Prior to the ban, Richard England had visited the library two to three times per week for over a decade to check out books, movies, and music. He has a limited income and cannot afford home internet.

He left the poem at the circulation desk, as the staff member he wanted to share it with wasn’t there.

When he got home, there was a voicemail from the Seymour Police Department informing him that he was banned from the library for the rest of his life and would be arrested for criminal trespassing if he returned.

ACLU of Indiana senior attorney Gavin M. Rose said, “The library’s action banning Mr. England from accessing materials impacts his right to receive information. In addition, the First Amendment protects people who, regardless of their views, attempt to hold the government accountable through expression.”

In their news release, the ACLU of Indiana held that while the original poem was critical of then-President Trump and his followers, it was not vulgar, threatening, obscene, or otherwise inappropriate.

In addition to the constitutional concerns, banning a patron from the library for their political views directly contradicts Article V of the Library Bill of Rights, “A person’s right to use a library should not be denied or abridged because of origin, age, background, or views.” The library’s collection development policy, approved by their board of trustees on February 17, 2009, and last revised on February 18, 2020, includes the Library Bill of Rights as well as The Freedom to Read and Freedom to View statements.

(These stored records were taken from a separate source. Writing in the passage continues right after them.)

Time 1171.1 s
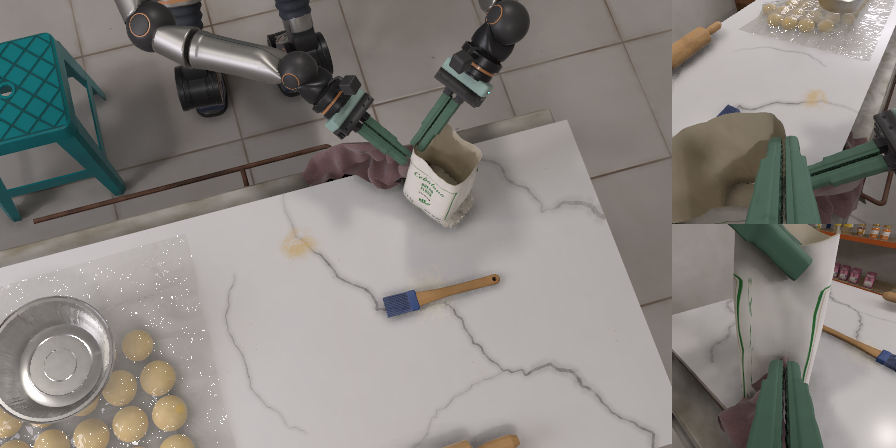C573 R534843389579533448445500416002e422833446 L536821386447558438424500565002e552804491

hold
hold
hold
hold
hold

The case, Robert England v. Jackson County Public Library, will be heard in the US District Court for the Southern District of Indiana New Albany Division.

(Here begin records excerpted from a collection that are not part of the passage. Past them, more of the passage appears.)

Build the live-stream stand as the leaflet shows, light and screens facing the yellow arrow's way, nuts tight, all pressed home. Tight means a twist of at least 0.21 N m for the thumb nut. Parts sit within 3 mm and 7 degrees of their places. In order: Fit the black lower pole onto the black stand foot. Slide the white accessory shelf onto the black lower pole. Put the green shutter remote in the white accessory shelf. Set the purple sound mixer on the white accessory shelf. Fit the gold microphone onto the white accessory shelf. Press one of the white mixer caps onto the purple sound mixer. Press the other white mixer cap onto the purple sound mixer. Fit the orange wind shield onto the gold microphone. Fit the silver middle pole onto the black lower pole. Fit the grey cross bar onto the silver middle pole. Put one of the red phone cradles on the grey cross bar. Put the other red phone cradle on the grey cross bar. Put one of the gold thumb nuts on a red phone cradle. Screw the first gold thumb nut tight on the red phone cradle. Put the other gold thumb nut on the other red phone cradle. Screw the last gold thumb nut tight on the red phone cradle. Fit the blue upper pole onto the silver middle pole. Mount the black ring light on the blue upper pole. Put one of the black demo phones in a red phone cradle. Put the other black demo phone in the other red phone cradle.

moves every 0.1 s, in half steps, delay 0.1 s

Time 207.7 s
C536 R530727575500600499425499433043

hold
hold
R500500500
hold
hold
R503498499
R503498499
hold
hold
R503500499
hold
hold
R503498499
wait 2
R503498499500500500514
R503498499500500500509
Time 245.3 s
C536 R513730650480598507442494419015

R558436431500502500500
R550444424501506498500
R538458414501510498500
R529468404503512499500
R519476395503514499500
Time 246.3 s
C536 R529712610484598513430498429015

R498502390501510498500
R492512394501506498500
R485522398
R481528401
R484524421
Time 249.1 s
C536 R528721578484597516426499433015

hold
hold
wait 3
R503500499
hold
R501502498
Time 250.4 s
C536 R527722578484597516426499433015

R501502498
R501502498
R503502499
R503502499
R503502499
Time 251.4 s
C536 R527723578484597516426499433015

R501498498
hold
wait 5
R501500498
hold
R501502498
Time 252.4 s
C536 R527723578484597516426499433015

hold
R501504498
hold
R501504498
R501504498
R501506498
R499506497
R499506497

Reported in: ACLU, January 26, 2021; The Tribune, January 27, 2021; Indiana Public Radio, January 28, 2021.

Gainesville, Florida

On August 27, 2020, Alix Freck filed a lawsuit against the Alachua County Library District (ACLD), alleging her former employer violated her free speech rights by demoting her after she shared a Facebook video opposed to the Black Lives Matter (BLM) movement. Freck also commented on other posts related to BLM, including those of co-workers who supported the movement.

After these posts were brought to the attention of the library district’s administrative directors, they met with Freck and requested her not to post to Facebook while they sought legal advice. Library Director Shaney Livingston indicated the situation would not be mentioned in Freck’s file.

Freck deleted her Facebook account in response, though she has subsequently reactivated it.

A few weeks later, Freck received a memorandum demoting her from her new position as assistant branch manager. While she’d been employed by the library district since 2012, she was still in the six-month probationary period for this position. Freck asserts she did not create the post during work hours or at the workplace.

ACLD holds that their social media directive allows them to impose disciplinary measures on an employee for posting comments that violate generally accepted professional and ethical standards.

Freck’s complaint asserts that this directive is overly broad and she was disciplined for constitutionally protected speech. The jury trial of Freck v. Alachua County Library District et al. is scheduled for August 18, 2021, in the US District Court for the Northern District of Florida.

Reported in: WCJB 20, October 21, 2020; Gainesville Sun, October 30, 2020.